我有两个制表符分隔的文件。一个包含引理和词干,另一个包含形成语法形式所需的内容。
文件(引理和词干):
Lemma Stem Pos
ablakzár ablakz noun
adminisztrátorlány adminisztrátorl noun
...
....
文件(后缀):
suffix
[r]as
[r][r]er
...
.....
遵循和输出的规则:
Lemma Stem Suffix Output
ablakzár ablakz [r]as ablakzras
adminisztrátorlány adminisztrátorl [r][r]er adminisztrátorlnnyer
These are the grammar forms that I would have to create from the two lemmas:
ablakzras
adminisztrátorlnnyer
也就是说,如果我只在括号中找到一个字母,我选择引理的最后一个辅音并将它添加到词干,如果我在括号中找到两个字母,我将最后一个辅音加倍并将它添加到词干。还添加了括号中字母之后的内容。
双辅音表:
Single: b c cs d dz dzs f g gy h j k l ly m n ny p q r s sz t ty v w x y z zs
Doubles: bb cc ccs dd ddz ddzs ff gg ggy hh jj kk ll lly mm nn nny pp qq rr ss ssz tt tty vv ww xx yy zz zzs
最后,我自己解决了这个问题。

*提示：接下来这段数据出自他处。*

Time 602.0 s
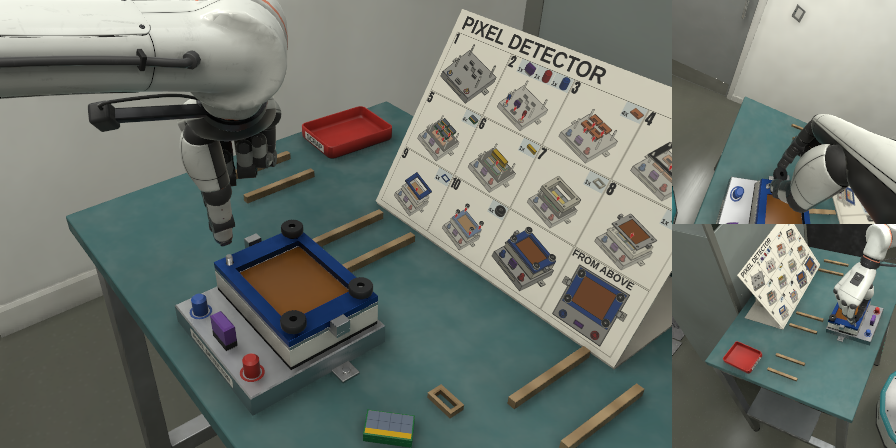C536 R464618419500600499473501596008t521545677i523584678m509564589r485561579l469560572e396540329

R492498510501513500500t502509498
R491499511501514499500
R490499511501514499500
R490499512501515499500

我展示了解决方案,以防它适用于任何 OP:
BEGIN {
OFS=FS="\t";
while ((getline line < file ) > 0)
{
models[++c]=line;
}
v="a o u ö ü e i á ó ú ő ű é í";
a1=split(v,vocals," ");
doubled_consonants["b"]="bb"; doubled_consonants["c"]="cc";
doubled_consonants["cs"]="ccs"; doubled_consonants["d"]="dd";
doubled_consonants["dz"]="ddz"; doubled_consonants["dzs"]="ddzs";
doubled_consonants["f"]="ff"; doubled_consonants["g"]="gg";
doubled_consonants["gy"]="ggy"; doubled_consonants["h"]="hh";
doubled_consonants["j"]="jj"; doubled_consonants["k"]="kk";
doubled_consonants["l"]="ll"; doubled_consonants["ly"]="lly";
doubled_consonants["m"]="mm"; doubled_consonants["n"]="nn";
doubled_consonants["ny"]="nny"; doubled_consonants["p"]="pp";
doubled_consonants["q"]="qq"; doubled_consonants["r"]="rr";
doubled_consonants["s"]="ss"; doubled_consonants["sz"]="ssz";
doubled_consonants["t"]="tt"; doubled_consonants["ty"]="tty";
doubled_consonants["v"]="vv"; doubled_consonants["w"]="ww";
doubled_consonants["x"]="xx"; doubled_consonants["y"]="yy";
doubled_consonants["z"]="zz"; doubled_consonants["zs"]="zzs";
}
{
s1=split($1,lemma_letters,"")
for (i=1; i<=c; i++)
{
s2=split(mod[i],model,"\t");
s3=split(model[4],suffix_letters,"");
for (j=1; j<=s3; j++)
{
switch (suffix_letters[j]) {
case "[":
wz=extrac_consonant($1,s1,doubled_consonants)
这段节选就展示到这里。